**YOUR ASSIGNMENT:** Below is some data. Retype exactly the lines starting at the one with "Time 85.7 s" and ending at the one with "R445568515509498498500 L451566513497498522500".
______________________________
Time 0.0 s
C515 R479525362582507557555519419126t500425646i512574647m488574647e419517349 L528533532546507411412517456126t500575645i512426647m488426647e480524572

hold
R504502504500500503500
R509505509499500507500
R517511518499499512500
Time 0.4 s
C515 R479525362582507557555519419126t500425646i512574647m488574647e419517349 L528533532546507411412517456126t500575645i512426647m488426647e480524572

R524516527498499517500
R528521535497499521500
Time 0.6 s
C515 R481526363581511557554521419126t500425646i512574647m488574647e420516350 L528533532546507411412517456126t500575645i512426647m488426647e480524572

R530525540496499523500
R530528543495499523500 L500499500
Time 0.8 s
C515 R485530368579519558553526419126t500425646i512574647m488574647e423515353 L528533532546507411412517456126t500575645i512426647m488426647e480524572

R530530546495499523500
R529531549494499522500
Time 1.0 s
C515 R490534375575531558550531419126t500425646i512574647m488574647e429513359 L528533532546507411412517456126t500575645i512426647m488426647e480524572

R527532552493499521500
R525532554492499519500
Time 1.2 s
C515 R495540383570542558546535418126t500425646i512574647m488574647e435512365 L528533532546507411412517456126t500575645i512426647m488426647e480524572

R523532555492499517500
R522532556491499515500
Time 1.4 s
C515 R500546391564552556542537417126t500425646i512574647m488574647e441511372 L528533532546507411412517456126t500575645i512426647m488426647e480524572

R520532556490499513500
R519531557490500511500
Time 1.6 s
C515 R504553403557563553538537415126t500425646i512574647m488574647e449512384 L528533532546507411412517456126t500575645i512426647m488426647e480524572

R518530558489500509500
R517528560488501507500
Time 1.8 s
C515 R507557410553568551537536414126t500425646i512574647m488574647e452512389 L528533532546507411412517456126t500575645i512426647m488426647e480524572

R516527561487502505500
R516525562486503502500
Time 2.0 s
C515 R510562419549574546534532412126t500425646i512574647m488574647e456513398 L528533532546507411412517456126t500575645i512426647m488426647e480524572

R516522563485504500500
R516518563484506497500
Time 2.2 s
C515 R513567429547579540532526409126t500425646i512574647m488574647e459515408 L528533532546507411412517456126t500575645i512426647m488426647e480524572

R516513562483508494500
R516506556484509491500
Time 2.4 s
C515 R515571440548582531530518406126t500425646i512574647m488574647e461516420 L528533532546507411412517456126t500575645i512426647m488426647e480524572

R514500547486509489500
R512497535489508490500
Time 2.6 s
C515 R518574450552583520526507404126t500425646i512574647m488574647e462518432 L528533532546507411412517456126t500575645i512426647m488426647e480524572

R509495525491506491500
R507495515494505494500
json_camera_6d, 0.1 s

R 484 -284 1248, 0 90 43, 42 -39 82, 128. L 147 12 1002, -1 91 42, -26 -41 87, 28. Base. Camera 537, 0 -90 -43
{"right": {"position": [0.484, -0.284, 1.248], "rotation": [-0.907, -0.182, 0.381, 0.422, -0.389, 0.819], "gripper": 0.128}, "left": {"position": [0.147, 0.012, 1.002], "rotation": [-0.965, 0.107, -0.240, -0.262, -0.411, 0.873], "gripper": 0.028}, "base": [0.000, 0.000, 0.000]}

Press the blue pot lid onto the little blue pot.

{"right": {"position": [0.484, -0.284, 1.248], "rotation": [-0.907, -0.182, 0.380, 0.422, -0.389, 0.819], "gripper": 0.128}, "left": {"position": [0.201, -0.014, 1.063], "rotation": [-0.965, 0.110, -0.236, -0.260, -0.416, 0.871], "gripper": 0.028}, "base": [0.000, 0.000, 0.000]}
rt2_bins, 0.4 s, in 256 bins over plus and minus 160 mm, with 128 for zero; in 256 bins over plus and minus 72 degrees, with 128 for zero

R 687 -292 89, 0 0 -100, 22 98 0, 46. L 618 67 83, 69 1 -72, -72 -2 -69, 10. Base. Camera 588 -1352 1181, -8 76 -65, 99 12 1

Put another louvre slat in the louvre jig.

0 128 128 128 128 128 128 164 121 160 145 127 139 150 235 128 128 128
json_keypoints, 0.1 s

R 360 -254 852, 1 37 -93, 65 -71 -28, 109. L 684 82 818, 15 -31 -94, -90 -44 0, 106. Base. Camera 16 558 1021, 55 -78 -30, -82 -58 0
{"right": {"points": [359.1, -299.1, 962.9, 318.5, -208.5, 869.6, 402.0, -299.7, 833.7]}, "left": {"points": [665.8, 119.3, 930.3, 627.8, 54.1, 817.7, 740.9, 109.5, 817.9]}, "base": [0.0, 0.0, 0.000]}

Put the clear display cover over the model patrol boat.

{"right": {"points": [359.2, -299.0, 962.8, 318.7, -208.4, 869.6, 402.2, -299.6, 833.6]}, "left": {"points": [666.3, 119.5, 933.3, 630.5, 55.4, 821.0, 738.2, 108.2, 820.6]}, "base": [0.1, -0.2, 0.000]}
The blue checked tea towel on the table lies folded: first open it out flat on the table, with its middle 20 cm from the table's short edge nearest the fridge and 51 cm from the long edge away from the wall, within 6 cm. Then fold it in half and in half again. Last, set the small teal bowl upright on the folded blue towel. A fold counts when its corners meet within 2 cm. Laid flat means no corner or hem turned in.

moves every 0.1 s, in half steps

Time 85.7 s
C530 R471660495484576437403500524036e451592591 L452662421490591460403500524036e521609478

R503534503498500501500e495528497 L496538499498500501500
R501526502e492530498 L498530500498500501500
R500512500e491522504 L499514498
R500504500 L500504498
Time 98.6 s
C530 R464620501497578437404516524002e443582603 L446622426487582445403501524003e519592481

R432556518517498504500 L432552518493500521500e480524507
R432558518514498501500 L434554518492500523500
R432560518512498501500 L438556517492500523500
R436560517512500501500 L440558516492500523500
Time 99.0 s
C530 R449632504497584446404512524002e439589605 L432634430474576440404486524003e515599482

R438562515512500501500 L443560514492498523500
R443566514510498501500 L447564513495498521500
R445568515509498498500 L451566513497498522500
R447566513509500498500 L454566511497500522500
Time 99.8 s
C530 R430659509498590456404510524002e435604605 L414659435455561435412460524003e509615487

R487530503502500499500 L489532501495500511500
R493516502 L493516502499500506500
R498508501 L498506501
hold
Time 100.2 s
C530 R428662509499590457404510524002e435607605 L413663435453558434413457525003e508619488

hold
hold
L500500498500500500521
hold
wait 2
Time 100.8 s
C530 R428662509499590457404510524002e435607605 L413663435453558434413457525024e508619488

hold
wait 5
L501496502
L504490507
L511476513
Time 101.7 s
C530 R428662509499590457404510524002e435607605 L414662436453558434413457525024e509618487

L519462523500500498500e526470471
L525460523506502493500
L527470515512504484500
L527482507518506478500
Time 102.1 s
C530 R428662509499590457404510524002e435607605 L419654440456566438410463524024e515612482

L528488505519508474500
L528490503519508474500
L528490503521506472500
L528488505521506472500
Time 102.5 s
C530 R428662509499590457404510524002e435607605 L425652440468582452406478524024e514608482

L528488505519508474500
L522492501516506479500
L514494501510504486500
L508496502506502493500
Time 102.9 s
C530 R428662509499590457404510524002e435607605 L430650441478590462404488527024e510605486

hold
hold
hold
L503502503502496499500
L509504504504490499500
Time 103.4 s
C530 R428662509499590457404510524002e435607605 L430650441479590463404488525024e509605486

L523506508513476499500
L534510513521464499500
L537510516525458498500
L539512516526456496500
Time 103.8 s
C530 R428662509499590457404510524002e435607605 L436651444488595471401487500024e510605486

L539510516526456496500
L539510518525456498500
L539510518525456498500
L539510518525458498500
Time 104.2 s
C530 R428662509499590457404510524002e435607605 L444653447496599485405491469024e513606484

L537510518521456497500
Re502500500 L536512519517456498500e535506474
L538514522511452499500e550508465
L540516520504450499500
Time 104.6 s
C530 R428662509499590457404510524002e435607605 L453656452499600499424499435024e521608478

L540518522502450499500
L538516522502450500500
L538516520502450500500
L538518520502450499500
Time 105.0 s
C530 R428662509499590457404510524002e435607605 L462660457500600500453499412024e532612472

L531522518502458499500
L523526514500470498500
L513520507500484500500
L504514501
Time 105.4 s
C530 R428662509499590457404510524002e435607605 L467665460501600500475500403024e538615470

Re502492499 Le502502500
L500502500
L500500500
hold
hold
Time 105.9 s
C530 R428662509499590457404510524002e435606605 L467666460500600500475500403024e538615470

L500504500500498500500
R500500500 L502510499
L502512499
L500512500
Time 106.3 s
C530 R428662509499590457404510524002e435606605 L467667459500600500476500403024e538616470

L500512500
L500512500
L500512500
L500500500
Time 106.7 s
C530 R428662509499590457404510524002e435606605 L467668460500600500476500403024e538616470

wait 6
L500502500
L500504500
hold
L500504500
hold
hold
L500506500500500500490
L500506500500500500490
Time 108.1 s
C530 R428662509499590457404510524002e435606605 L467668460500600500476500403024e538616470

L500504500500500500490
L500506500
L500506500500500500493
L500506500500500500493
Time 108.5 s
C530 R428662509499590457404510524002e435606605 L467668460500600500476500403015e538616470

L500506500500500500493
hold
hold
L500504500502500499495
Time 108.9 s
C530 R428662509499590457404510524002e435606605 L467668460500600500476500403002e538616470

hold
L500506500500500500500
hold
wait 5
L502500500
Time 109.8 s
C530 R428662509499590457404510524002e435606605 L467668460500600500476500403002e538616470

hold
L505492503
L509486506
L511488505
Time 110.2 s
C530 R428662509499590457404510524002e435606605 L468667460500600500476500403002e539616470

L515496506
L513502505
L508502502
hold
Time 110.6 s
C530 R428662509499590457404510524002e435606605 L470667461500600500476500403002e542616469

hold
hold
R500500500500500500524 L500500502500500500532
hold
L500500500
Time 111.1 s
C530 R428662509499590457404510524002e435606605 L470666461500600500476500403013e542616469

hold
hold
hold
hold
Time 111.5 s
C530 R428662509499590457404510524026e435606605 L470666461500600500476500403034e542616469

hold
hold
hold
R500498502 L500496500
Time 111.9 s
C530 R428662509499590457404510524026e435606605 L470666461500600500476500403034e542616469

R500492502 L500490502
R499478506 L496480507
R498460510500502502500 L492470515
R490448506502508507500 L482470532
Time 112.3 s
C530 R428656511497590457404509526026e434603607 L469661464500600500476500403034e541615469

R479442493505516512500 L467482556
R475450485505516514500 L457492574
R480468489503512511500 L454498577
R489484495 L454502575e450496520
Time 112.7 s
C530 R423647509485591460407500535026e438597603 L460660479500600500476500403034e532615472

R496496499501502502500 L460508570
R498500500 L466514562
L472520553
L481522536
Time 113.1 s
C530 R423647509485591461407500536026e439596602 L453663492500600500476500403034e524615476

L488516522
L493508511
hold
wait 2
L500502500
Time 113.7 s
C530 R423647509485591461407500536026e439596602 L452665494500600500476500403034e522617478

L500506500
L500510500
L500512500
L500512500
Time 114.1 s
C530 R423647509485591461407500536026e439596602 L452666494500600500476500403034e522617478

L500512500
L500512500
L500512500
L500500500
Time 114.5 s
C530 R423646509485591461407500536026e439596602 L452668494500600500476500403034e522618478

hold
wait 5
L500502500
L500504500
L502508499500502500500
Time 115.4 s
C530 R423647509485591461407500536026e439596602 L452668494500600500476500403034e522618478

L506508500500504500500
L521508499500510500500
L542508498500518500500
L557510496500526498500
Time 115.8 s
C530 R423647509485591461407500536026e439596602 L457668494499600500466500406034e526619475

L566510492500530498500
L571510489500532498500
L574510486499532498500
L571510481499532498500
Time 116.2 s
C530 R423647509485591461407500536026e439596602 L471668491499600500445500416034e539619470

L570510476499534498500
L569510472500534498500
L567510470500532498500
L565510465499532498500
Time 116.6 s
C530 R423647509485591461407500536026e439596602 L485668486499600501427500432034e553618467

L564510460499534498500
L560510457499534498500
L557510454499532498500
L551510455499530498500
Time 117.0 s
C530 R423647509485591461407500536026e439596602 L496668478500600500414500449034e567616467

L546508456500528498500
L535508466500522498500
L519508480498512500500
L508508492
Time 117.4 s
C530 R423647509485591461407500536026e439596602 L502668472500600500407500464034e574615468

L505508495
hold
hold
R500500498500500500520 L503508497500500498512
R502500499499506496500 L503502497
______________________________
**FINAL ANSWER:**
Time 85.7 s
C530 R471660495484576437403500524036e451592591 L452662421490591460403500524036e521609478

R503534503498500501500e495528497 L496538499498500501500
R501526502e492530498 L498530500498500501500
R500512500e491522504 L499514498
R500504500 L500504498
Time 98.6 s
C530 R464620501497578437404516524002e443582603 L446622426487582445403501524003e519592481

R432556518517498504500 L432552518493500521500e480524507
R432558518514498501500 L434554518492500523500
R432560518512498501500 L438556517492500523500
R436560517512500501500 L440558516492500523500
Time 99.0 s
C530 R449632504497584446404512524002e439589605 L432634430474576440404486524003e515599482

R438562515512500501500 L443560514492498523500
R443566514510498501500 L447564513495498521500
R445568515509498498500 L451566513497498522500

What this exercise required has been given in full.